Dans la vision d'Adorno et d’Horkheimer, les bureaucraties qui enveloppaient le monde étaient réellement les expressions d'une logique, celle de la forme marchandise du capitalisme. En d'autres termes, en suivant Lukács, ils arguent du fait qu’à la fois la légalité moderne et la valeur d'échange, une face de la forme marchandise, impliquent le même type d'indifférence à la particularité. Du point de vue de la valeur d'échange, tout produit peut être échangé pour un autre, puisqu'ils représentent tous des quantités de valeur ; ainsi l'usage spécifique et la particularité des produits sont niées.

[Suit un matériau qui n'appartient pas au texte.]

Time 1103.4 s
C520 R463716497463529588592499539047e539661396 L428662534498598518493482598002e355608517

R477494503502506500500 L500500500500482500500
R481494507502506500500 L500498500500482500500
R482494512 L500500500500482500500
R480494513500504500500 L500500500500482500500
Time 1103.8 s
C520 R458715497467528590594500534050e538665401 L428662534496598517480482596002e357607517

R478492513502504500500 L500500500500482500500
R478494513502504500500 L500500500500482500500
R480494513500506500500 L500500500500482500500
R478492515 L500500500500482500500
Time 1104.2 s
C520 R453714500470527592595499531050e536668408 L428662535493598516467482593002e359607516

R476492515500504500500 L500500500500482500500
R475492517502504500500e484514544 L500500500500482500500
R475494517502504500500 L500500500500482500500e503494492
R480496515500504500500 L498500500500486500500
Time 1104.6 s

De même, dans un système légal moderne, les lois fonctionnent indépendamment de la particularité individuelle. Ils affirmaient lors de l'apparition des grandes bureaucraties que cette indifférence à la particularité devenait de plus en plus totalisante. Cependant, ceci les laissa avec un problème, à savoir qu’ils ne pouvaient pas expliquer comment une société post-capitaliste était possible. Puisque Adorno et Horkheimer avaient renoncé au travail comme sujet transhistorique, ils restaient avec peu ou seulement de vagues points de vue sur la manière de résister à la rationalisation totalisante du capitalisme, à l’instar des idées d'Adorno au sujet de la négativité radicale. Les recherches de l’école de Francfort, comme celles des post-structuralistes peuvent être utiles, mais seulement une fois qu’elles sont reliées à la dynamique contradictoire du capitalisme lui-même. Dans l’approche de Postone, une partie clef de cette analyse implique un retour au rôle du travail dans le capitalisme.

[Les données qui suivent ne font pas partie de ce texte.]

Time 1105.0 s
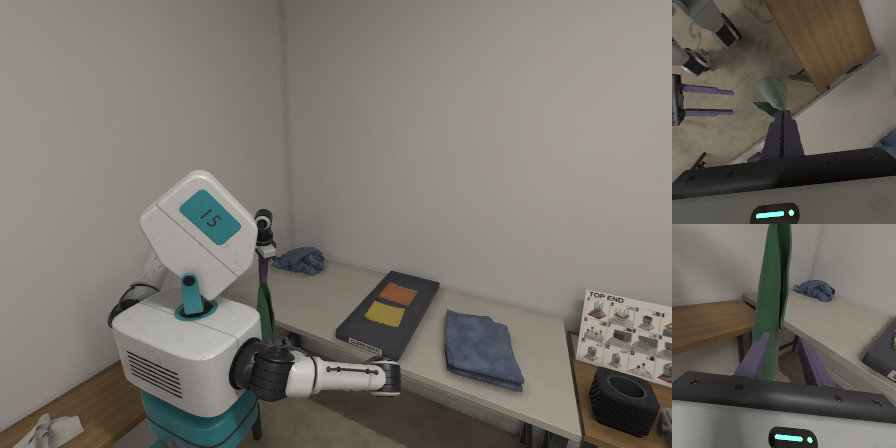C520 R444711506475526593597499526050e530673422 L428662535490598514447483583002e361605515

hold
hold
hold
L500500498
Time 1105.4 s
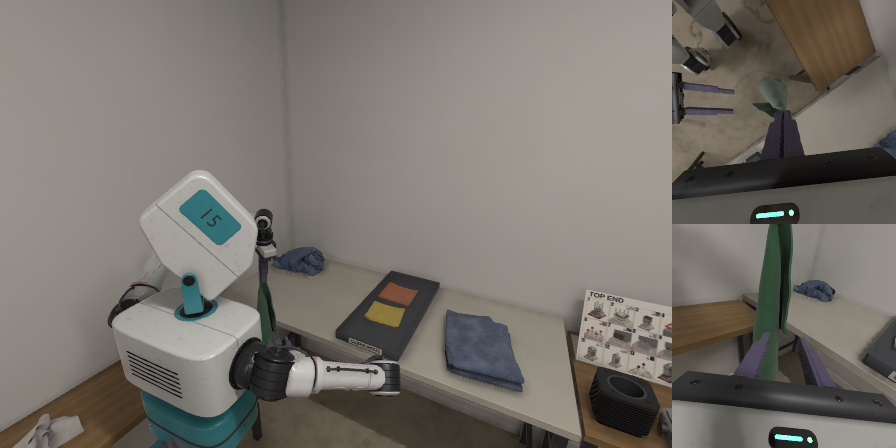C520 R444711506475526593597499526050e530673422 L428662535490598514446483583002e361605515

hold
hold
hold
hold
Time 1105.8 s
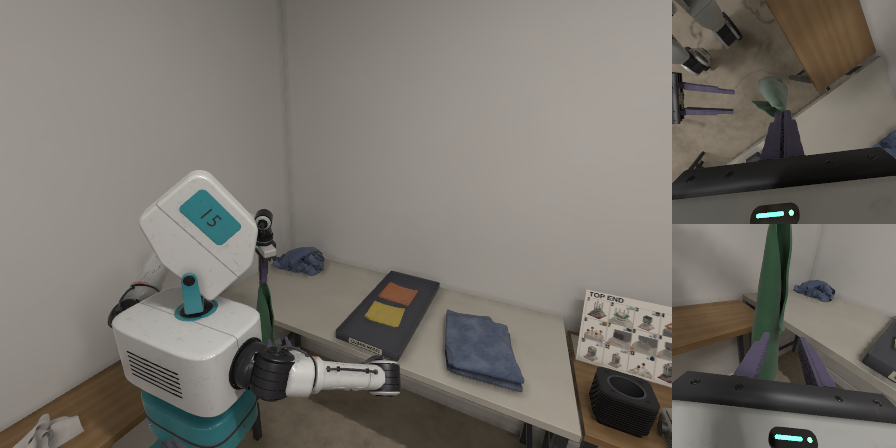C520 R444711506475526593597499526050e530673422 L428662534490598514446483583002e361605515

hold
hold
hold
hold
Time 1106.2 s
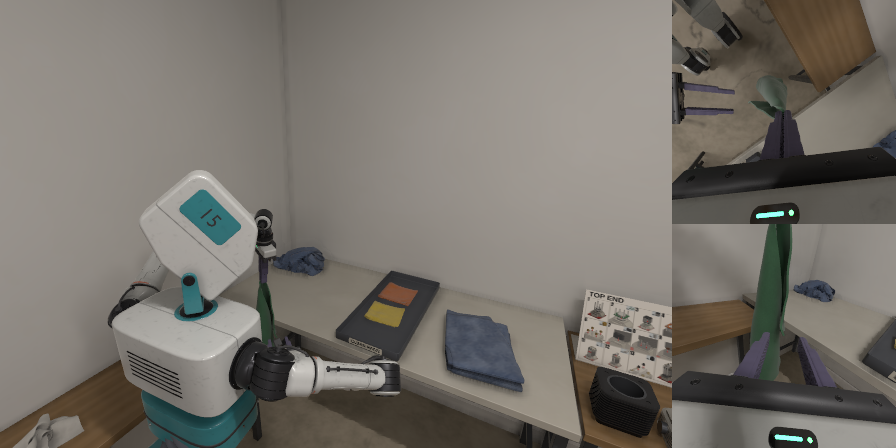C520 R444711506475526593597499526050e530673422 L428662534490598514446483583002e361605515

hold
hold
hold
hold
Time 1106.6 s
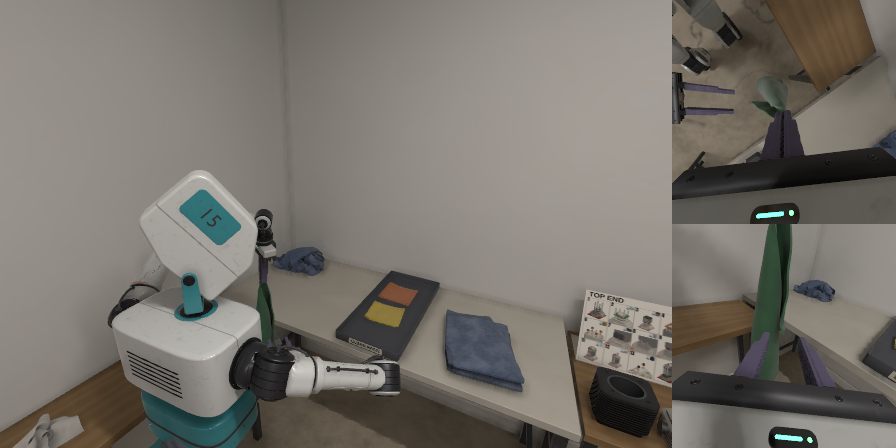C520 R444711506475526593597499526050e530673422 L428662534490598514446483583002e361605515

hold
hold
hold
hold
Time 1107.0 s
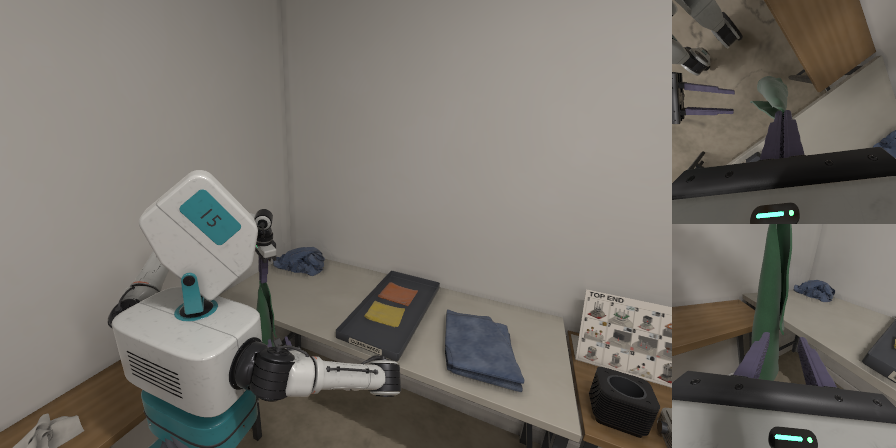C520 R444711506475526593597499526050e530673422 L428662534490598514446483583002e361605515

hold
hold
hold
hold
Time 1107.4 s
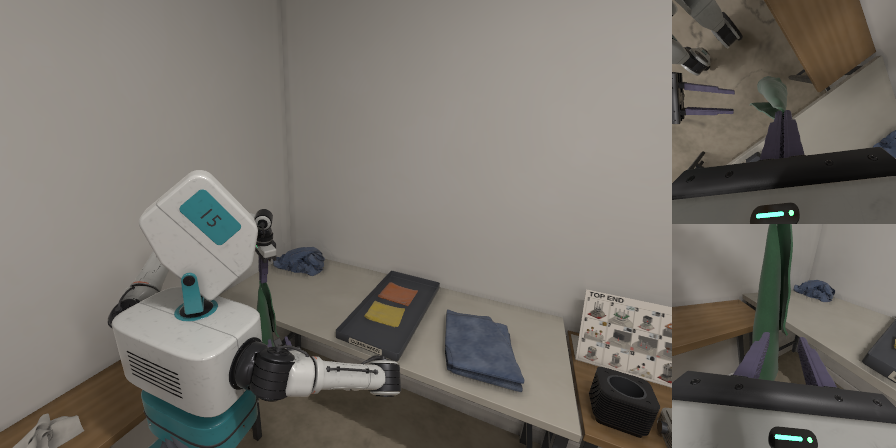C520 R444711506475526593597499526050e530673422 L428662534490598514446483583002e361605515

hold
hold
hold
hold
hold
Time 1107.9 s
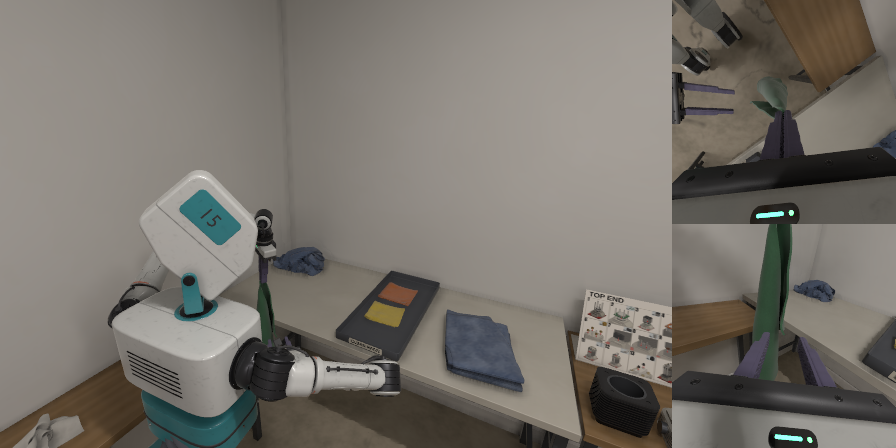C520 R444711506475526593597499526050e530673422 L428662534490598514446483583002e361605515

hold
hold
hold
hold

Postone revient à l'oeuvre de Marx pour formuler une théorie capable de suivre Adorno et Horkheimer en fondant le rapport moderne de rationalisation dans le capitalisme, mais il fait écho à Lukács en donnant au travail un rôle central dans son analyse. En d'autres termes, par sa lecture de Marx, Postone montre la manière dont la nature abstraite de la modernité est enracinée dans un nouveau type de médiation par le travail. La toute première ligne du Capital de Marx nous indique que la richesse dans les sociétés capitalistes apparaît comme une immense accumulation de marchandises. Tout dans notre vie, tels les vêtements que nous portons, la nourriture que nous mangeons et les maisons où nous vivons, sont achetés ou loués en tant que marchandises. Ces marchandises sont des produits du travail d'autres personnes que nous devons acheter avec de l’argent que nous gagnons par notre propre travail. C'est un sens dans lequel la vie dans la société capitaliste est médiatisée par le travail.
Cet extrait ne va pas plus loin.